Depending on tank size, pond floaters like water hyacinth could work. But you’re initial emersed plant roots is best.
 

FishDin

Just curious, how do know your fish is extremely sensitive to nitrates. What does that look like?
 

SparkyJones

Fish that are sensitive to nitrates. Well most fish fry are, and angelfish, otocinclus, discus would be examples of fish that are really sensitive to nitrates.

The higher they are the worse they look, fins get ragged, color washes out of them and they stress or clamp fins down. If nitrates are kept low under 10ppm they tend to look and stay in top form and condition.
As it creeps up to 20ppm and higher they deteriorate in condition.
 

WrenFeenix

I got ahold of some satin pothos (exotica variety I think). I’m now in the process of quarantining it, and I’ll do a hydrogen peroxide dip too.
It came in a pot with soil; should I save the roots in the soil, or should I cut them off? I read somewhere that pothos can grow extra roots from nodes on its stem.

I found some lucky bamboo as well, and I really like the look of it. I was wondering how bamboo compares to pothos. Is one better for my needs than the other, or do both do a good job absorbing nitrates? Is one hardier than the other?
Just curious, how do know your fish is extremely sensitive to nitrates. What does that look like?
…The higher they are the worse they look, fins get ragged, color washes out of them and they stress or clamp fins down. If nitrates are kept low under 10ppm they tend to look and stay in top form and condition.
As it creeps up to 20ppm and higher they deteriorate in condition.
I’ve noticed that my fish shows signs of nitrate poisoning whenever nitrates get close to 10ppm. I have to do wc at least every other day to keep them under control, which is a little annoying. He does much better when nitrates are kept very low.
 

Flyfisha

Just wash the soil off .
Putting the plant in a suspended pot of gravel will stop the goldfish chewing on the roots.

Lucky bamboo is very slow growing and only good for decoration. Decoration is a worthy reason to have some growing out the top of the tank.

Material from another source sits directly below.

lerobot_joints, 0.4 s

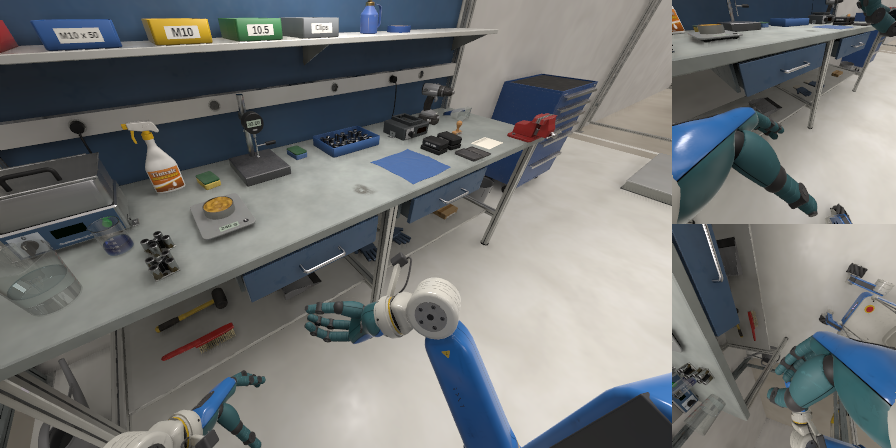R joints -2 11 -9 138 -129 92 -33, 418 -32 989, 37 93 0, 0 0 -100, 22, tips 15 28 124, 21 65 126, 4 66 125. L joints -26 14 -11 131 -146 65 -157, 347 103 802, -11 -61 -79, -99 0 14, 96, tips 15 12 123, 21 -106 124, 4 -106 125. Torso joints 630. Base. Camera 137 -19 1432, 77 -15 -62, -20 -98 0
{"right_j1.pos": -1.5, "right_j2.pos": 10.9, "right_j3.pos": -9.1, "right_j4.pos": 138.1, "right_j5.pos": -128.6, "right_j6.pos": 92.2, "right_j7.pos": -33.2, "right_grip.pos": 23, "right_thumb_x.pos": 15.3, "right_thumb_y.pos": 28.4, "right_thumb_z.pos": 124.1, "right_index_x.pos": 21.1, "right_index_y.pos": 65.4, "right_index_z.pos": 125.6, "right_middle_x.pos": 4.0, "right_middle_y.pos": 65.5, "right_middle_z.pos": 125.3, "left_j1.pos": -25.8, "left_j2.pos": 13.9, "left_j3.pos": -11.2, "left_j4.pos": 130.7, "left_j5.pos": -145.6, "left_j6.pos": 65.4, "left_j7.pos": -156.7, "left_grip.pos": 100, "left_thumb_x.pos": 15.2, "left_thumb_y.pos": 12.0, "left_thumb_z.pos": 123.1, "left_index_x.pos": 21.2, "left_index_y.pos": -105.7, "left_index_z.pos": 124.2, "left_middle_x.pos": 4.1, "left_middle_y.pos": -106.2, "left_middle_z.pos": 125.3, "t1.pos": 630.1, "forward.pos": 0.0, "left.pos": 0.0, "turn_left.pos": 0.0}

After 12 months my bamboo had only grown a handful of new leaves but the Pothos had grown dozens of leaves and been propagated in multiple new plants.
DBE6AEB8-C7CD-4EF2-AD24-9BDC5727C76C.jpeg
 

oldfishkeeper

I want your opinion on this idea:

My goldfish seems to have an extreme nitrate sensitivity (probably caused by poor care early in his life; he IS my first fish). It’s gotten worse as he’s gotten older. In order to keep nitrates stable at around 5ppm, I thought growing some algae could help. I got the Top Fin Nano LED light- the one with 4 LEDs. It’s a tiny light for the tank size, but I just want a little algae, not an entire disgusting carpet. I figured a little light might be beneficial to my fish’s health as well.

I was planning on aiming it at the center of the tank, but would it be better to aim it at the filter? It’s an Aquaclear, so light can shine through it. I think the algae could clog the filter tho.

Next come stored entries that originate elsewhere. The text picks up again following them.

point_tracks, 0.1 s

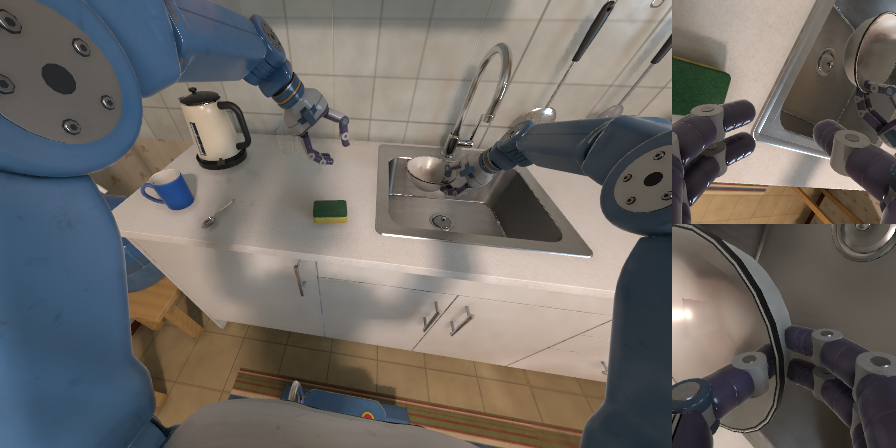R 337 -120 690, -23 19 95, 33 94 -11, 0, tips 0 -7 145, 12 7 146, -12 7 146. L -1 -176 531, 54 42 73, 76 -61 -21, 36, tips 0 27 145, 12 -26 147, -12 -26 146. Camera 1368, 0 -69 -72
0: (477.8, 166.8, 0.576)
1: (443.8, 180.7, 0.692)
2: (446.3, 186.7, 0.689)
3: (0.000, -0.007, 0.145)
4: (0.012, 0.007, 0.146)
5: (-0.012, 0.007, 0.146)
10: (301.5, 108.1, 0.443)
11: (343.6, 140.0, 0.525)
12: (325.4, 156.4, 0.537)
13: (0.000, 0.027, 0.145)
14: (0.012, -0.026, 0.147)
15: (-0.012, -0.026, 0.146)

Could the light potentially cause any problems for my fish?

I had koi that totally destroyed plants. Gold fish that didn't mind if they were fed well. Rather than glow algae. Why not just separate the fish from the plants? Tank dividers or baskets would do the job.
 

WrenFeenix

I had koi that totally destroyed plants. Gold fish that didn't mind if they were fed well. Rather than glow algae. Why not just separate the fish from the plants? Tank dividers or baskets would do the job.
That’s a way better idea than the clip I was planning on using. I do have a solid acrylic breeder basket that I could put the pothos in. My goldfish probably wouldn’t be too interested in eating the pothos because he has no patience for tough and chewy plants, but he could destroy it from violently investigating it.